Depending on which one you choose, you must make the experience rewarding and positive. Most dogs will not be over happy at this type of restriction, so initially either drop a piece of food (cheese is ideal) into the basket muzzle or hold a titbit up to end of the mesh type muzzle and bring it up to the dogs nose. The dog will smell the food and press forward to get at the titbit pushing its face into the muzzle as he does so, carefully slide the muzzle a little way over the nose so he can get the treat then immediately remove it praising at the same time.

Do this a number of times, never attaching the muzzle or forcing the issue. You can use a word like 'good', or even 'muzzle' whilst you are sliding it over the nose.

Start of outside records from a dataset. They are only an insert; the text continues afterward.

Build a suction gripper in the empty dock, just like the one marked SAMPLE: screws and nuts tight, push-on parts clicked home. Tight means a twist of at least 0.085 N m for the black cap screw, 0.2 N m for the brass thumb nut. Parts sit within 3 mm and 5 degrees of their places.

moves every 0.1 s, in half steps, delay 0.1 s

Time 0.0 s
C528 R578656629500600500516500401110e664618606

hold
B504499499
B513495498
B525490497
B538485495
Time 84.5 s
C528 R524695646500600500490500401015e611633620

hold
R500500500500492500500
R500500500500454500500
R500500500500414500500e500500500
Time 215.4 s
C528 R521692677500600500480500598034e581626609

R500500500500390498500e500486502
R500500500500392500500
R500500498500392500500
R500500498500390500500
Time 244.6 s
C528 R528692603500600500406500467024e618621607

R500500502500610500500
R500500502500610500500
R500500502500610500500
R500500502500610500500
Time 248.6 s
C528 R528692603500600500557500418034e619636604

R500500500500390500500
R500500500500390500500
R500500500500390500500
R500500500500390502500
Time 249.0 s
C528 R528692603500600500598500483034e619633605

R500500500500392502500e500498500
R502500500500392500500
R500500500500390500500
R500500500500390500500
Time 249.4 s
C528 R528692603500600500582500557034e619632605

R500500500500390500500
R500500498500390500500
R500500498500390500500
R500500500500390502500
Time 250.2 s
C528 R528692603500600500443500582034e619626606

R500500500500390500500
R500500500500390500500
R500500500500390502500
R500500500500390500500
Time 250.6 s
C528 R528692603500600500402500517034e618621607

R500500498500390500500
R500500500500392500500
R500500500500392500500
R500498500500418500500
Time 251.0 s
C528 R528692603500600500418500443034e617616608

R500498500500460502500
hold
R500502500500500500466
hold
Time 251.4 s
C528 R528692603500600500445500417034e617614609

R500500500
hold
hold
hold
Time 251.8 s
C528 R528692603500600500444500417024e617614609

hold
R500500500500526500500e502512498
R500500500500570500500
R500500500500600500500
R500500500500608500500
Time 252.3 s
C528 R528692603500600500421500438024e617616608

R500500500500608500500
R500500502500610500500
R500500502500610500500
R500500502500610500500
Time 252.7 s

Continue these exercises over a number of days in different places in the house and garden, say 4/5 times a day, if possible.

After 3 or 4 days actually clip the muzzle on for a few seconds, then take it off immediately. Do this on a number of occasions gradually increasing the time the muzzle is left on from seconds to minutes then longer. Make sure it is not too restrictive and tight around the mouth and nose as this can restrict drinking and breathing and could distress the dog.

I do not recommend muzzles for anxiety related problems such as separation anxiety, whereby the dog is destructive, or for barking or howling problems, there are much safer and more appropriate techniques for these types of behaviour. Never leave the muzzle on for long periods and always supervise the dog when he is wearing one.

The use of a muzzle can be advantageous in a number of circumstances:

1. In certain veterinary procedures a muzzle may be required.
2. When introducing another dog or puppy into the household.
3. In cases of pain related temporary aggression.
4. When introducing cats and other animals.
5. Certain breeds are required by law, other breeds may be added to the list in the future.
6. Some behavioural modifications or training procedures may require a muzzle

Whatever the reason the earlier you introduce a Muzzle to your dog the easier it will be to accept, after all they may at some time need a muzzle.

For instance when taking blood tests or they are injured and need handling or manipulation or when they are in pain. None of my dogs have ever shown aggression or bitten either a dog or a human. That is not the point, I still feel more comfortable knowing if they need one it will not need to be forced on them when they are injured, hurt or fearful.

Muzzels can come in very handy when using working dogs, show dogs, gun dogs..... as they are more likely to be 'kept on the the edge' as some handlers like to refer to it as... But as a pet, you shold make sure your dog never needs a muzzle.